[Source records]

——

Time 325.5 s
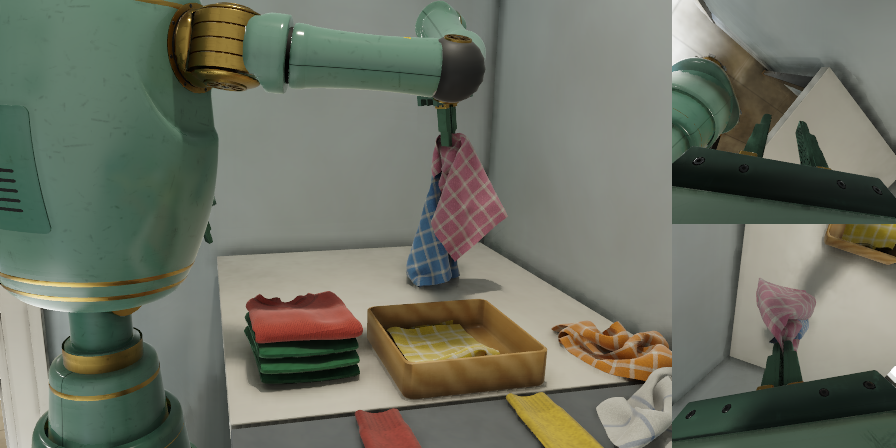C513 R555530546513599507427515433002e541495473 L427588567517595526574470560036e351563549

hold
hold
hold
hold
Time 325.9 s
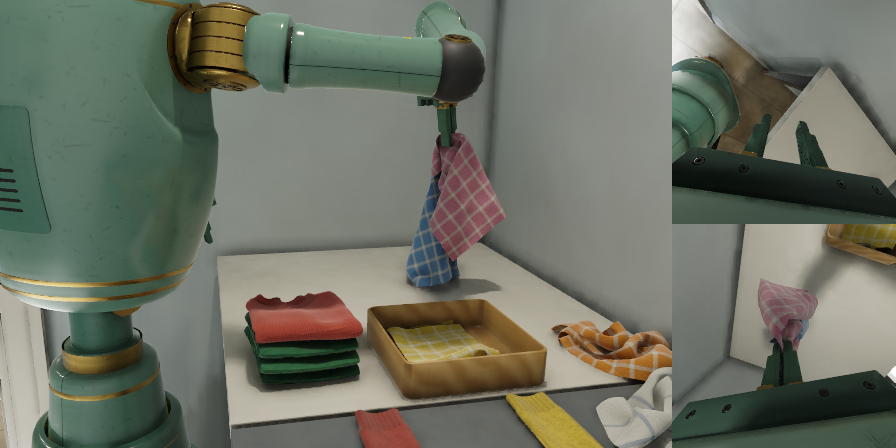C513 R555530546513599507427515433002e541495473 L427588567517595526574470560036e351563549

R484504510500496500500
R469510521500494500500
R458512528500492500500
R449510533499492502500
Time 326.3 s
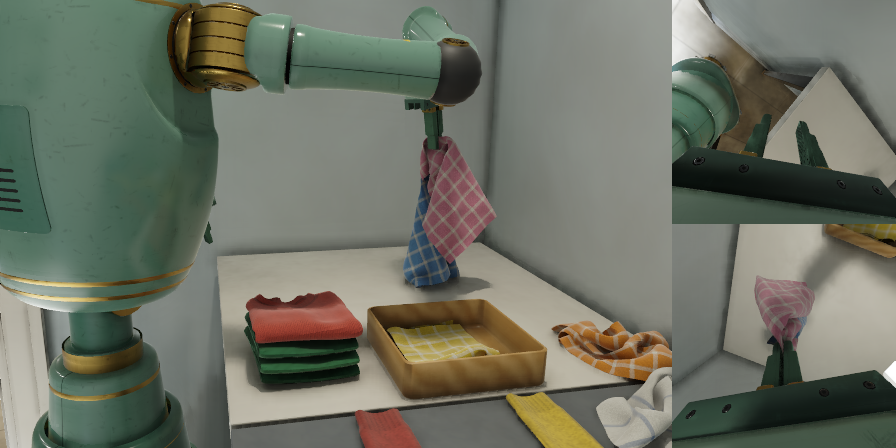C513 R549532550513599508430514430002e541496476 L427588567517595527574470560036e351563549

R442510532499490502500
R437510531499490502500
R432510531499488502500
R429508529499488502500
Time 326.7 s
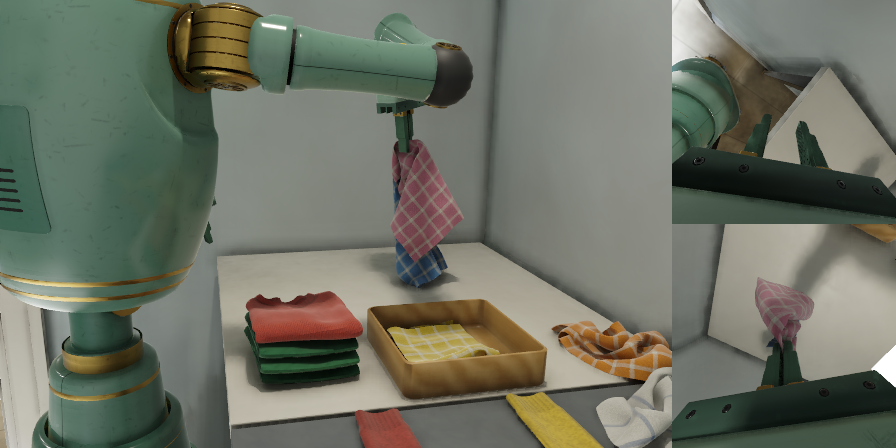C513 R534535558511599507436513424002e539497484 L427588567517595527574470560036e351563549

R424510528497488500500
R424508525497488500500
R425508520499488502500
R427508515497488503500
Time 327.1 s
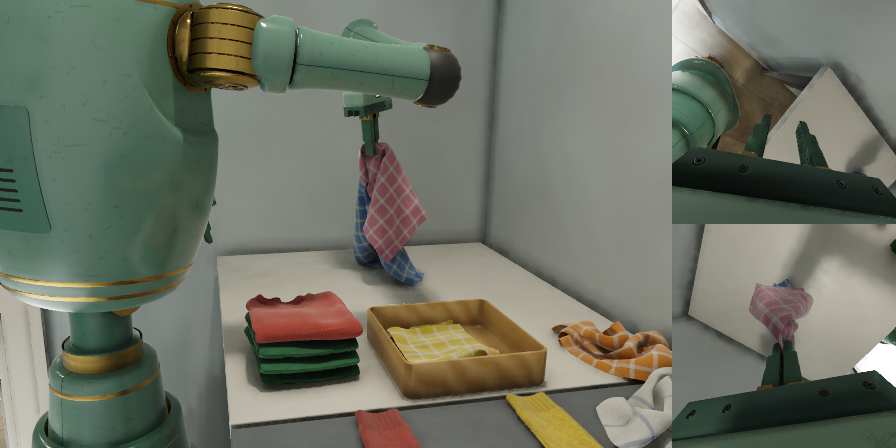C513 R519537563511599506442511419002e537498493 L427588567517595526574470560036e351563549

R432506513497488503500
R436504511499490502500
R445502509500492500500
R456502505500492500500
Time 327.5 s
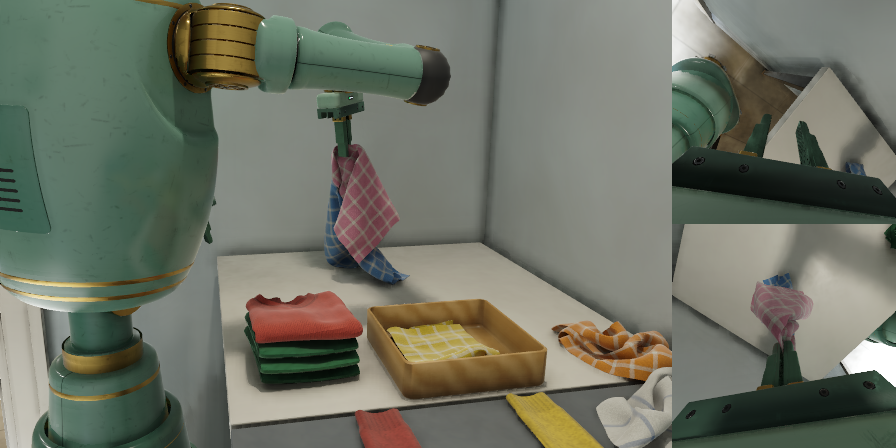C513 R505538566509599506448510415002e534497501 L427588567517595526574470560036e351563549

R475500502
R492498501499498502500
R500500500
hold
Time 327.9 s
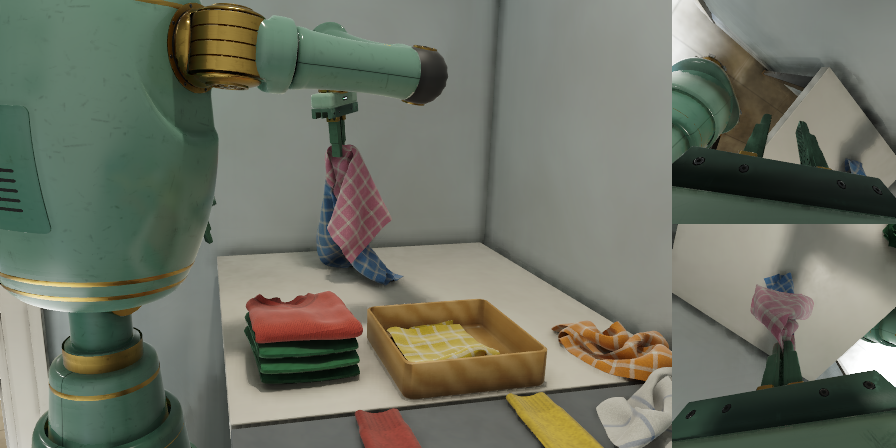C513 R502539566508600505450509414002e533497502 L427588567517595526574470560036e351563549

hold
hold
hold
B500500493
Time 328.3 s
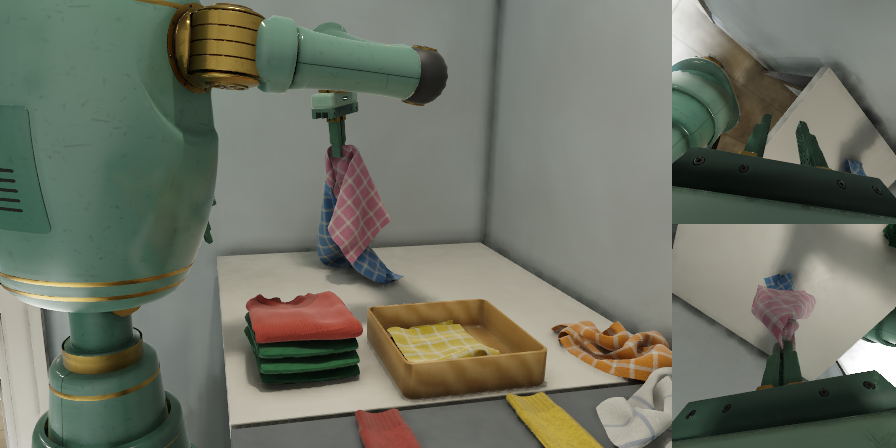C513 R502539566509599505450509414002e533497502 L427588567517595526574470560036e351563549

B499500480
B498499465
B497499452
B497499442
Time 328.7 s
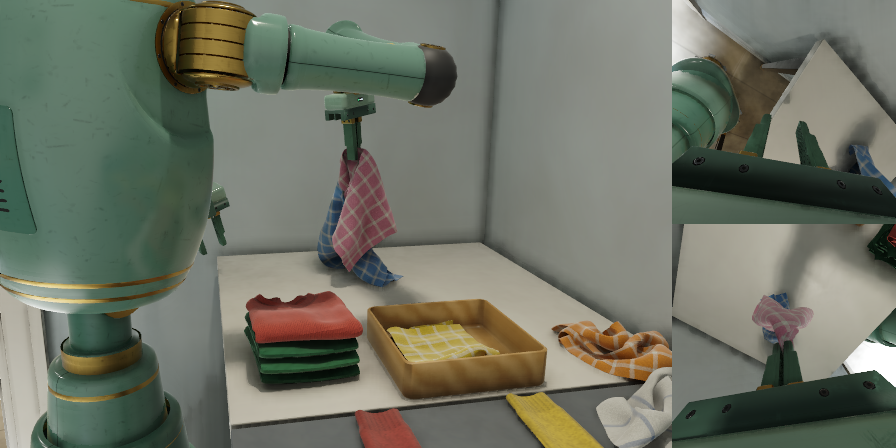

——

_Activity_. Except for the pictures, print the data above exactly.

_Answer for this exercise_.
Time 325.5 s
C513 R555530546513599507427515433002e541495473 L427588567517595526574470560036e351563549

hold
hold
hold
hold
Time 325.9 s
C513 R555530546513599507427515433002e541495473 L427588567517595526574470560036e351563549

R484504510500496500500
R469510521500494500500
R458512528500492500500
R449510533499492502500
Time 326.3 s
C513 R549532550513599508430514430002e541496476 L427588567517595527574470560036e351563549

R442510532499490502500
R437510531499490502500
R432510531499488502500
R429508529499488502500
Time 326.7 s
C513 R534535558511599507436513424002e539497484 L427588567517595527574470560036e351563549

R424510528497488500500
R424508525497488500500
R425508520499488502500
R427508515497488503500
Time 327.1 s
C513 R519537563511599506442511419002e537498493 L427588567517595526574470560036e351563549

R432506513497488503500
R436504511499490502500
R445502509500492500500
R456502505500492500500
Time 327.5 s
C513 R505538566509599506448510415002e534497501 L427588567517595526574470560036e351563549

R475500502
R492498501499498502500
R500500500
hold
Time 327.9 s
C513 R502539566508600505450509414002e533497502 L427588567517595526574470560036e351563549

hold
hold
hold
B500500493
Time 328.3 s
C513 R502539566509599505450509414002e533497502 L427588567517595526574470560036e351563549

B499500480
B498499465
B497499452
B497499442
Time 328.7 s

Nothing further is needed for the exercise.